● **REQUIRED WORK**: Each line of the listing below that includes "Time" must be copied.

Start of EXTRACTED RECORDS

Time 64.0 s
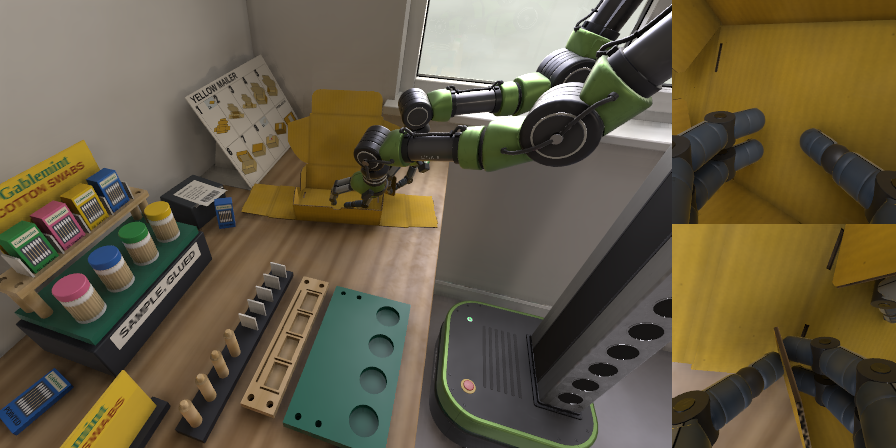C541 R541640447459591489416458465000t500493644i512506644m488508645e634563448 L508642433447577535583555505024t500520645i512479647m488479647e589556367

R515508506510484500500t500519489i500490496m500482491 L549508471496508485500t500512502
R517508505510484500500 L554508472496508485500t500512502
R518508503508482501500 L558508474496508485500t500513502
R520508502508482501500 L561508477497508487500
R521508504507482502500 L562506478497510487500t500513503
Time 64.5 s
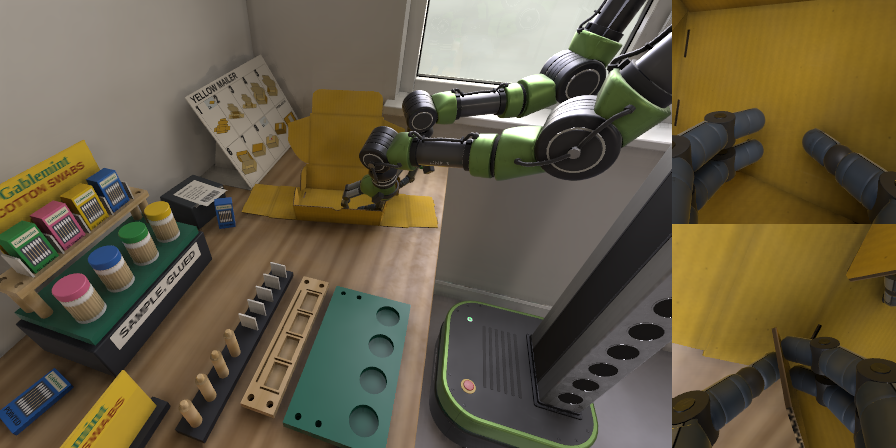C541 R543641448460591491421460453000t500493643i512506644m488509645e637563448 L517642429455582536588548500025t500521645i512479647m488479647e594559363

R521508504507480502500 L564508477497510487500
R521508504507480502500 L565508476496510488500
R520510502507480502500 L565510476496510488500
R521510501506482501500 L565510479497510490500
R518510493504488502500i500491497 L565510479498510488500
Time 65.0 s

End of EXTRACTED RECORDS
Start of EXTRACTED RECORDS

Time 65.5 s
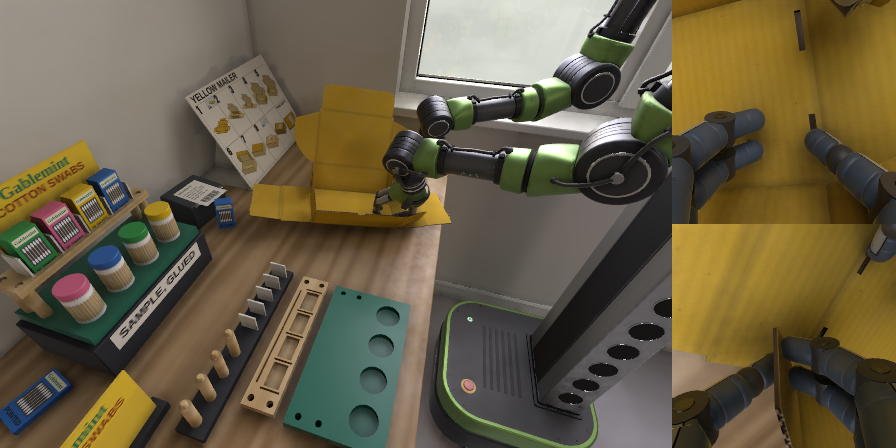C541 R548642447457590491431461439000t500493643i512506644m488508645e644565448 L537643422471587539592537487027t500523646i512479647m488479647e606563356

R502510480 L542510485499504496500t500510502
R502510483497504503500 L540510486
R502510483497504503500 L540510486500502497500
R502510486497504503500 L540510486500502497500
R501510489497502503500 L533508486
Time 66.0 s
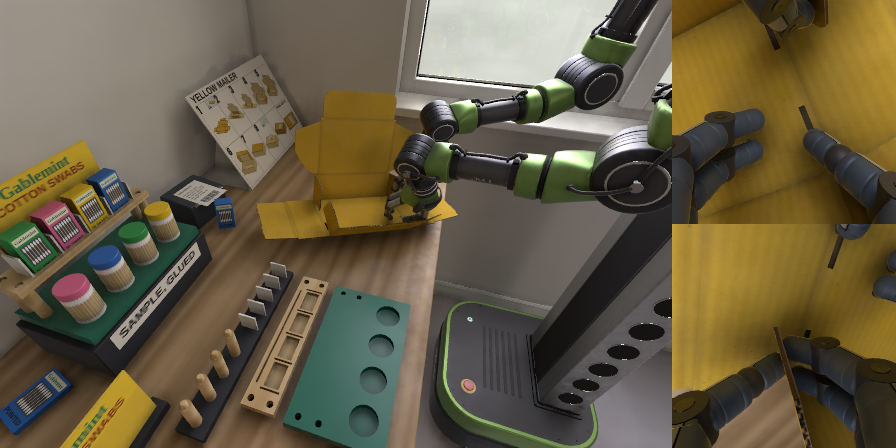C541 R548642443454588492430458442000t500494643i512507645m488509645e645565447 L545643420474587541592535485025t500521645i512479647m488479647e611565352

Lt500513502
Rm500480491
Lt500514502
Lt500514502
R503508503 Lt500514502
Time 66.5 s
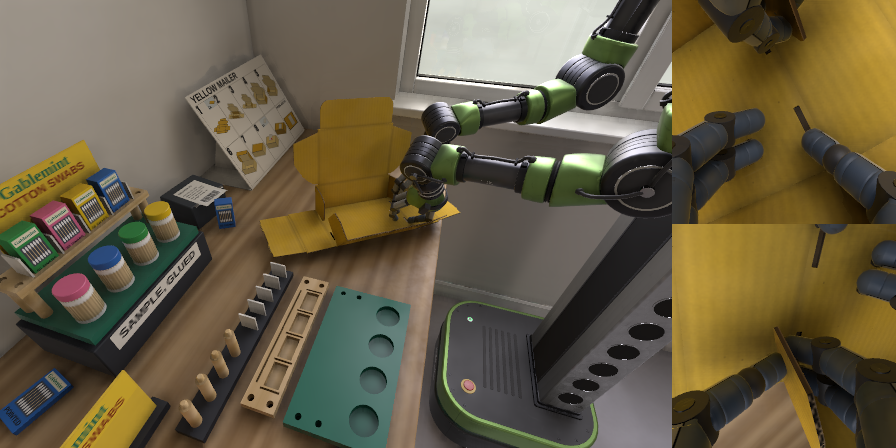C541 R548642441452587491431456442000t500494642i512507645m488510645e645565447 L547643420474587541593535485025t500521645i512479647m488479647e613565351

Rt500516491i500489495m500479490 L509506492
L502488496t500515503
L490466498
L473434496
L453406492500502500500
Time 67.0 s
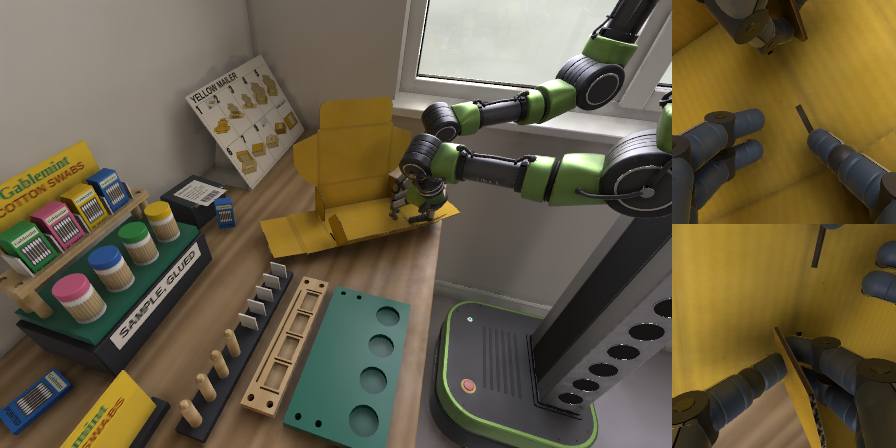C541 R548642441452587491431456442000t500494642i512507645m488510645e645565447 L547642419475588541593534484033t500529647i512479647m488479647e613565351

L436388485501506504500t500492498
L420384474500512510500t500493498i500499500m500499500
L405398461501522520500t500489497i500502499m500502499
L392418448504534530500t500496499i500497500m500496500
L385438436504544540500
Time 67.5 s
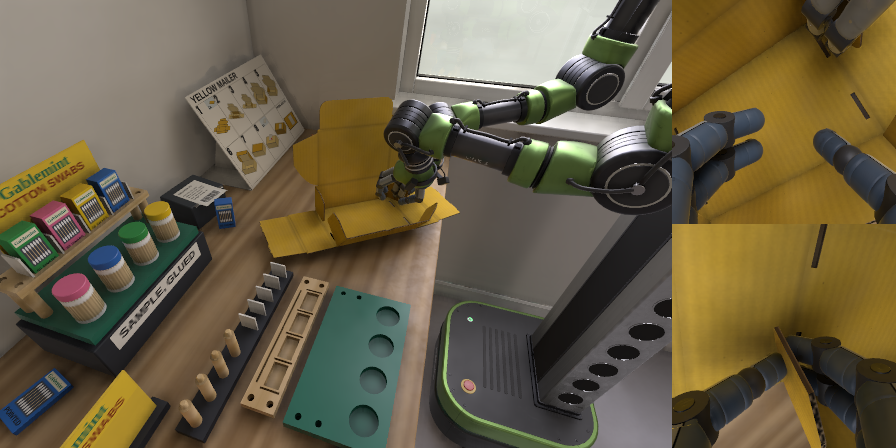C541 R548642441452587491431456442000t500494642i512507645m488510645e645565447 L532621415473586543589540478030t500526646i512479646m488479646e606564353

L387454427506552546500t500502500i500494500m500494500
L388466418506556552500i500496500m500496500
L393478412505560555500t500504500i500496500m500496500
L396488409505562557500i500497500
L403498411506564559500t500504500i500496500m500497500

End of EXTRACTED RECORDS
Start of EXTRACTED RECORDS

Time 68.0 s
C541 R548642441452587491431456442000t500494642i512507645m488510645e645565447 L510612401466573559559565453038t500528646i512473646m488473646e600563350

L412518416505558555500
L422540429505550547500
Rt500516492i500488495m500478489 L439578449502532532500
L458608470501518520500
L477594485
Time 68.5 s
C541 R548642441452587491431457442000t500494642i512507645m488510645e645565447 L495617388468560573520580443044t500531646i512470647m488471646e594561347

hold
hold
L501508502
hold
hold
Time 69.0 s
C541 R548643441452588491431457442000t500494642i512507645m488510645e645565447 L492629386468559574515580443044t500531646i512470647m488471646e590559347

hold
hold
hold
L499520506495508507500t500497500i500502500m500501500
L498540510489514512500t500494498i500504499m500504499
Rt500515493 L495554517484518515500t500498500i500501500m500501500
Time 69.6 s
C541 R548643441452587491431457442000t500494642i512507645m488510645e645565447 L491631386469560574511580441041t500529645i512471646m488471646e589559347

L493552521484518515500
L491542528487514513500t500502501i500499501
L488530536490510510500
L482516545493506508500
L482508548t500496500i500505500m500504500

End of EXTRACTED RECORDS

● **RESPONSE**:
Time 64.0 s
Time 64.5 s
Time 65.0 s
Time 65.5 s
Time 66.0 s
Time 66.5 s
Time 67.0 s
Time 67.5 s
Time 68.0 s
Time 68.5 s
Time 69.0 s
Time 69.6 s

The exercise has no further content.